IGS / gEAR

The gEAR Portal was created as a data archive and viewer for gene expression data including microarrays, bulk RNA-Seq, single-cell RNA-Seq and more.
https://umgear.org
GNU Affero General Public License v3.0
14 stars 4 forks source link

create a gene cart format that can include many named unweighted gene carts #598

Open carlocolantuoni opened 1 year ago

carlocolantuoni commented 1 year ago

create gene a cart format that can include many named unweighted gene carts, i.e. simple unweighted gene lists, such as a set or marker genes for 5 different cell types.

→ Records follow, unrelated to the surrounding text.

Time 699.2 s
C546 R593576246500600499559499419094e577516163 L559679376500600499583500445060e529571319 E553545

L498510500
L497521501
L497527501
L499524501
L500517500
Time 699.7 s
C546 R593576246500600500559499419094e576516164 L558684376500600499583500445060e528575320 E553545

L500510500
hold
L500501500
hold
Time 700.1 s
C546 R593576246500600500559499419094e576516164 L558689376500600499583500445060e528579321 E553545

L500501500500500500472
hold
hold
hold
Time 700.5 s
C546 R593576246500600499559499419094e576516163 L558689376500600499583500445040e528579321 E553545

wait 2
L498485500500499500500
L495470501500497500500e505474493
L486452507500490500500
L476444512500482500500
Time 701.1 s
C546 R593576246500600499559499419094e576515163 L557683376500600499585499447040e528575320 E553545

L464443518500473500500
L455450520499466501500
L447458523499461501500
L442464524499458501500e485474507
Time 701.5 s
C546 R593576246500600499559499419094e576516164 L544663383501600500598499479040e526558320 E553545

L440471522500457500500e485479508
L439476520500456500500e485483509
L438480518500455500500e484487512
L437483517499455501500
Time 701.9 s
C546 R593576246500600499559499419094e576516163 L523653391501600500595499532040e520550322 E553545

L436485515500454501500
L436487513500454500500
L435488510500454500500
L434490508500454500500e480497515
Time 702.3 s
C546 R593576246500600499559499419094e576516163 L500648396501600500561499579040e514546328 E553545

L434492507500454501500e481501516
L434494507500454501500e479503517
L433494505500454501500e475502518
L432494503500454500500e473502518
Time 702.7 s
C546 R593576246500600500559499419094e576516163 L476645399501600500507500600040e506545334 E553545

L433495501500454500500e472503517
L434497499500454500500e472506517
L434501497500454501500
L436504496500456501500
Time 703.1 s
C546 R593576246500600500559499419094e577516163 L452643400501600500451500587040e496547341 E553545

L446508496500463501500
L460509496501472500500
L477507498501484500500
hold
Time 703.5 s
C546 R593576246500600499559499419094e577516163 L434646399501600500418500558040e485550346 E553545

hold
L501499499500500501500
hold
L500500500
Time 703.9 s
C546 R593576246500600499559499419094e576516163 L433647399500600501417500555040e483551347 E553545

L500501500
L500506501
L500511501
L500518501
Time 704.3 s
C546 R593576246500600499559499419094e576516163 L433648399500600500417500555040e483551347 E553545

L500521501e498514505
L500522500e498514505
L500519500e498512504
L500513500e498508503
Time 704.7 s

this could simply look like this: image

adkinsrs commented 1 year ago

I would assume that the possibility of one gene belonging to multiple labels needs to exist in this. Maybe we could call this a "labeled" or "categorical" gene cart that would be stored as a new database table (most likely) and then converted to intermediate JSON structure ({label:[gene1, gene2]}) in code

adkinsrs commented 11 months ago

Thoughts I have with respect to this

  1. (QUESTION) I assume this is going to be used for projections, right? What would you like to use these carts for beyond that?
  2. (THOUGHTS) Currently, this implementation (the image from the opening comment) does not suggest that Ensembl IDs will be provided.. To me, this means that we need to implement these like unweighted gene carts which use the Ensembl ID stored in the database.
  3. (COMMENT) I think the best way to handle this is to add the "labeled" gene cart in the gene cart table in the database, but for each label break them into unweighted gene carts and add them in to the gene cart table as well. There will be a new "parent gene cart" table (because "gene cart group" is already taken) that will like the labeled gene cart and each unweighted gene cart. The only downside I can think of is the potential for a lot of new unweighted carts to choose from in normal tasks.
  4. (THOUGHTS) We could also have some gene cart manager functionality to let you build a labeled gene cart from existing unweighted gene carts in the database. I suppose you could do this with weighted gene carts too, but they are usually not applicable.
  5. (THOUGHTS) It's worth noting that currently the plotting API calls do not have functionality to map the genes to their label (and would drop duplicated genes across labels). We would have to add some new functionality/visualization to the plots to delineate the labels (colors, shapes, etc.). Scanpy already does this with several of their plotting tools, but we would have to build our own for the plotly functions.
  6. (COMMENT) I think for ease of use, there are two ways to require the user to submit these files
    1. Like Carlo has it in the opening image. But this would pretty much restrict the user to Excel-format only since the user would have to skip tabs or commas if submitting a text file with the labels-as-headers approach
    2. Have the first column be the "label" column... one label per row. Everything after that (comma or tab-delineated) is a gene for that label. We will have to enforce not space-separated since labels could have spaces. I am in favor of this approach personally as it opens up submission types to tsv- and csv- types
carlocolantuoni commented 11 months ago

1 - yes, for projection and multigene views 2 - yes - i think it should work as unweighted gene carts currently work, with the exception that this would be several linked unweighted gene carts (1 in each column) 3 - might have to discuss this one - i dont get all the details here (likely because i dont kno the details of how gene carts are stored etc). but i do agree i dont think we want them all individually indexed - the lists of carts will grow too big. does this neccessiate a new "class" of cart for these grouped/labeld unweighted carts? 4 - makes sense to me, dont think we need this for weighted carts 5 - dont get this either - lets discuss

adkinsrs commented 1 month ago

It just occurred to me that this could be accomplished by taking the entire union of all genes, and create a weighted gene cart where the loadings are the labels and the values are a binary 1 (is in label set) or 0.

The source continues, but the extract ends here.